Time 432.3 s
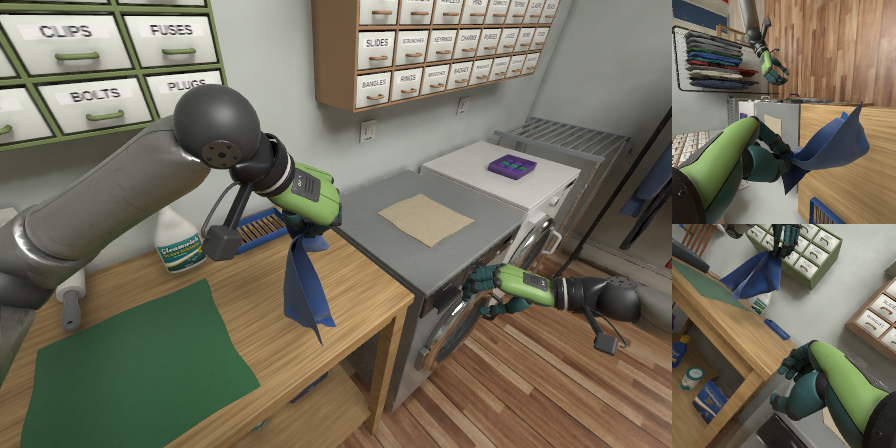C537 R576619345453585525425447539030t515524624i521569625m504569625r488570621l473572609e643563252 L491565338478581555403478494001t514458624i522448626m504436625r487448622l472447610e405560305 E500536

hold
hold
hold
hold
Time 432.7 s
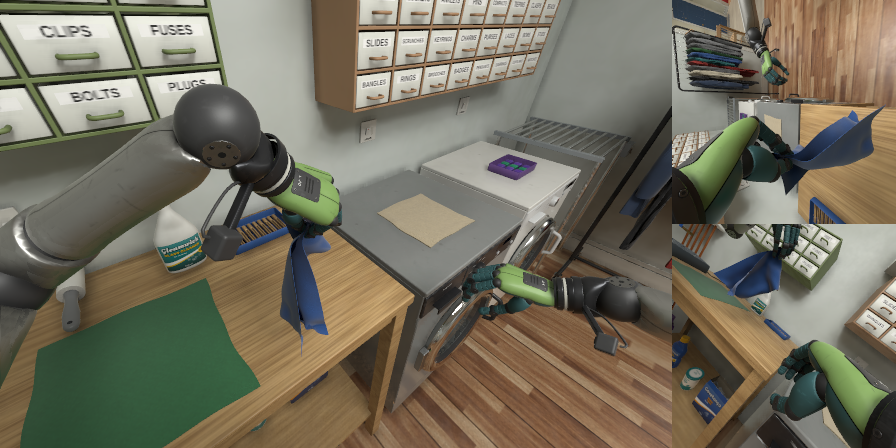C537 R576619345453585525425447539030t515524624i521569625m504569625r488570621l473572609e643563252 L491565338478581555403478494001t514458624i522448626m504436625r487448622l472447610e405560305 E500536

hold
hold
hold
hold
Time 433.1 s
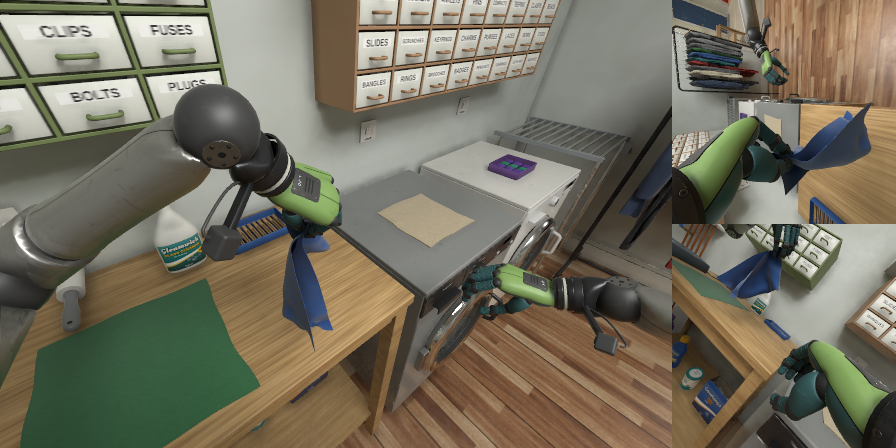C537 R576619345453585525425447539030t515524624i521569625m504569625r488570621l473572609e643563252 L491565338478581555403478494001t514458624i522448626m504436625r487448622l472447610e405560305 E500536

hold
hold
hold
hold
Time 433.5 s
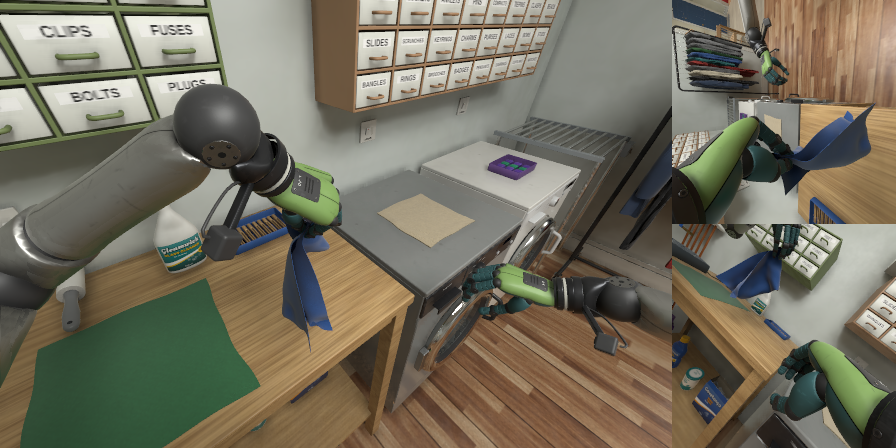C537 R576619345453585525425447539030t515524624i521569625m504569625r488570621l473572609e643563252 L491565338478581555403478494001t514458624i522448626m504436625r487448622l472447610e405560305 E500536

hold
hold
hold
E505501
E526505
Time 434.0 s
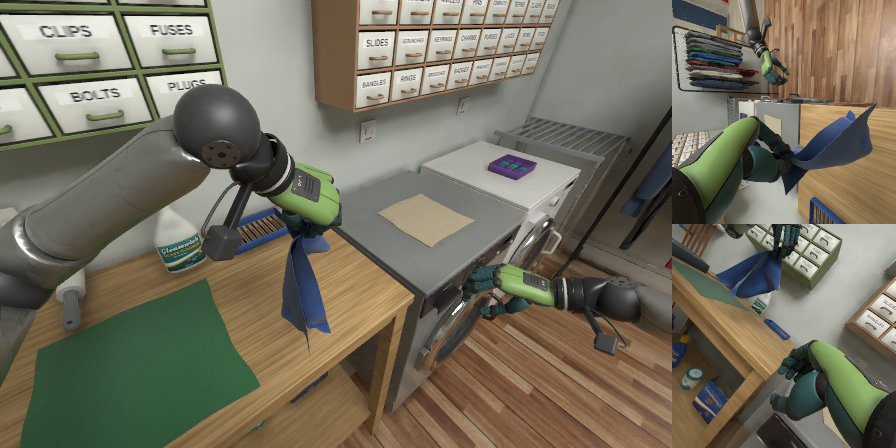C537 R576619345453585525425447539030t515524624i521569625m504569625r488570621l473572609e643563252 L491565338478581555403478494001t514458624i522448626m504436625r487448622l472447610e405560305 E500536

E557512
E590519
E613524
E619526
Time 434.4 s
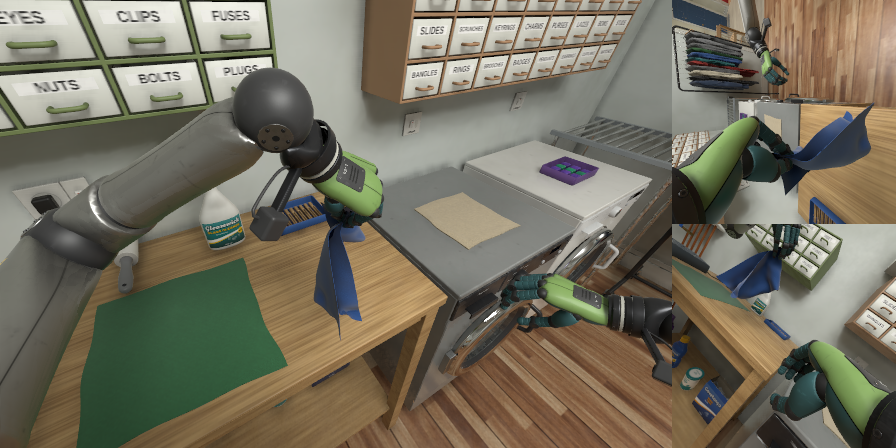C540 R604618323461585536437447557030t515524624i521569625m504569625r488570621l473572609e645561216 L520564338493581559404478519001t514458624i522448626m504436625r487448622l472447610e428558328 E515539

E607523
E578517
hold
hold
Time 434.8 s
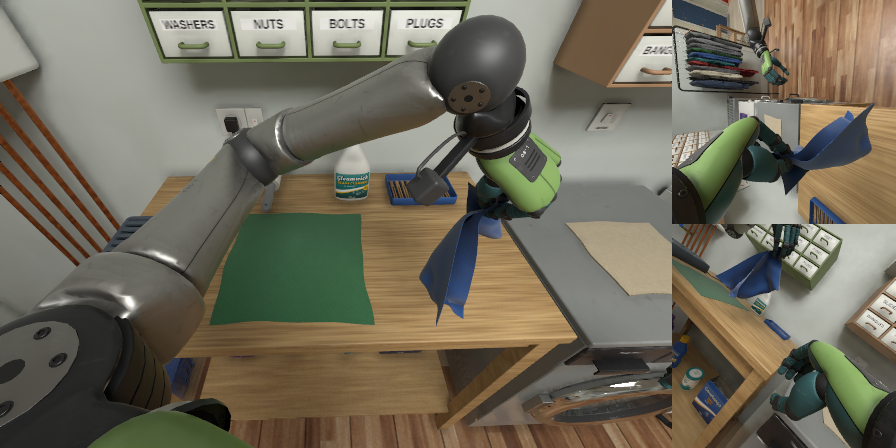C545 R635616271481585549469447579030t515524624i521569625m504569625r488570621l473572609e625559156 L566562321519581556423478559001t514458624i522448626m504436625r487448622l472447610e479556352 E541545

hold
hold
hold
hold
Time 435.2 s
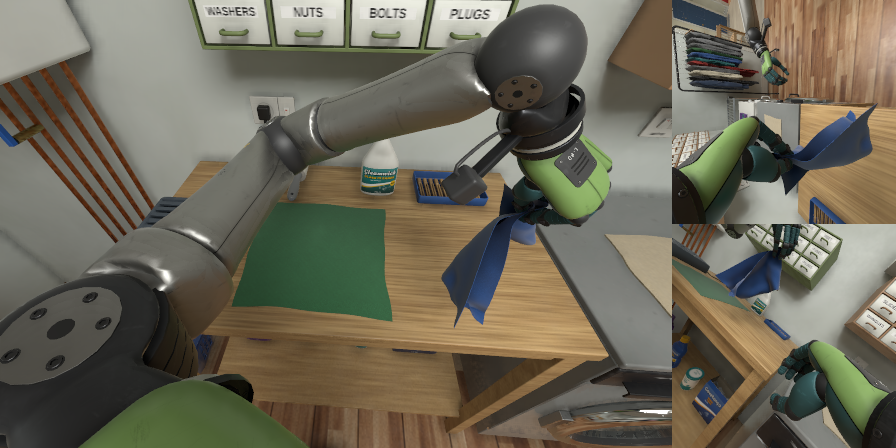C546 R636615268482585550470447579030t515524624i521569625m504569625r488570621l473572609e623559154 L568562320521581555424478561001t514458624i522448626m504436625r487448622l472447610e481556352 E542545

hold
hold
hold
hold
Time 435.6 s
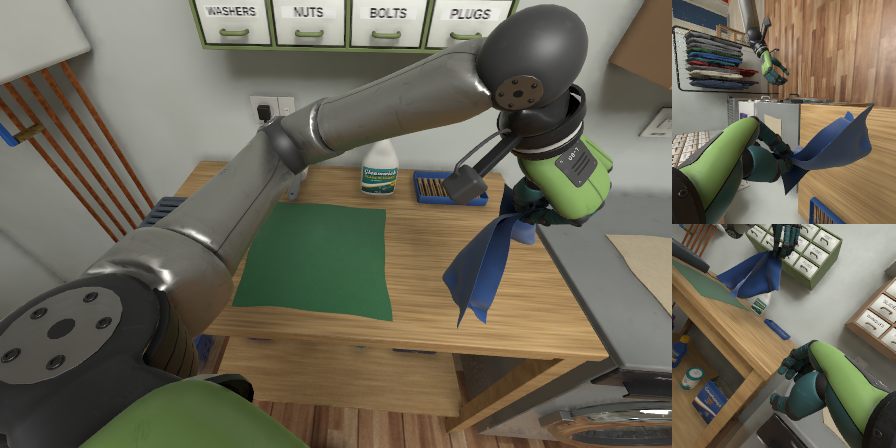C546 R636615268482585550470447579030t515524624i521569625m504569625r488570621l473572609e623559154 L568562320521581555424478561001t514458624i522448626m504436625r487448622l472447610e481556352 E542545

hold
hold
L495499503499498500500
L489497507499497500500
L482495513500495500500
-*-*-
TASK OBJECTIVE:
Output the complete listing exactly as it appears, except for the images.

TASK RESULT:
Time 432.3 s
C537 R576619345453585525425447539030t515524624i521569625m504569625r488570621l473572609e643563252 L491565338478581555403478494001t514458624i522448626m504436625r487448622l472447610e405560305 E500536

hold
hold
hold
hold
Time 432.7 s
C537 R576619345453585525425447539030t515524624i521569625m504569625r488570621l473572609e643563252 L491565338478581555403478494001t514458624i522448626m504436625r487448622l472447610e405560305 E500536

hold
hold
hold
hold
Time 433.1 s
C537 R576619345453585525425447539030t515524624i521569625m504569625r488570621l473572609e643563252 L491565338478581555403478494001t514458624i522448626m504436625r487448622l472447610e405560305 E500536

hold
hold
hold
hold
Time 433.5 s
C537 R576619345453585525425447539030t515524624i521569625m504569625r488570621l473572609e643563252 L491565338478581555403478494001t514458624i522448626m504436625r487448622l472447610e405560305 E500536

hold
hold
hold
E505501
E526505
Time 434.0 s
C537 R576619345453585525425447539030t515524624i521569625m504569625r488570621l473572609e643563252 L491565338478581555403478494001t514458624i522448626m504436625r487448622l472447610e405560305 E500536

E557512
E590519
E613524
E619526
Time 434.4 s
C540 R604618323461585536437447557030t515524624i521569625m504569625r488570621l473572609e645561216 L520564338493581559404478519001t514458624i522448626m504436625r487448622l472447610e428558328 E515539

E607523
E578517
hold
hold
Time 434.8 s
C545 R635616271481585549469447579030t515524624i521569625m504569625r488570621l473572609e625559156 L566562321519581556423478559001t514458624i522448626m504436625r487448622l472447610e479556352 E541545

hold
hold
hold
hold
Time 435.2 s
C546 R636615268482585550470447579030t515524624i521569625m504569625r488570621l473572609e623559154 L568562320521581555424478561001t514458624i522448626m504436625r487448622l472447610e481556352 E542545

hold
hold
hold
hold
Time 435.6 s
C546 R636615268482585550470447579030t515524624i521569625m504569625r488570621l473572609e623559154 L568562320521581555424478561001t514458624i522448626m504436625r487448622l472447610e481556352 E542545

hold
hold
L495499503499498500500
L489497507499497500500
L482495513500495500500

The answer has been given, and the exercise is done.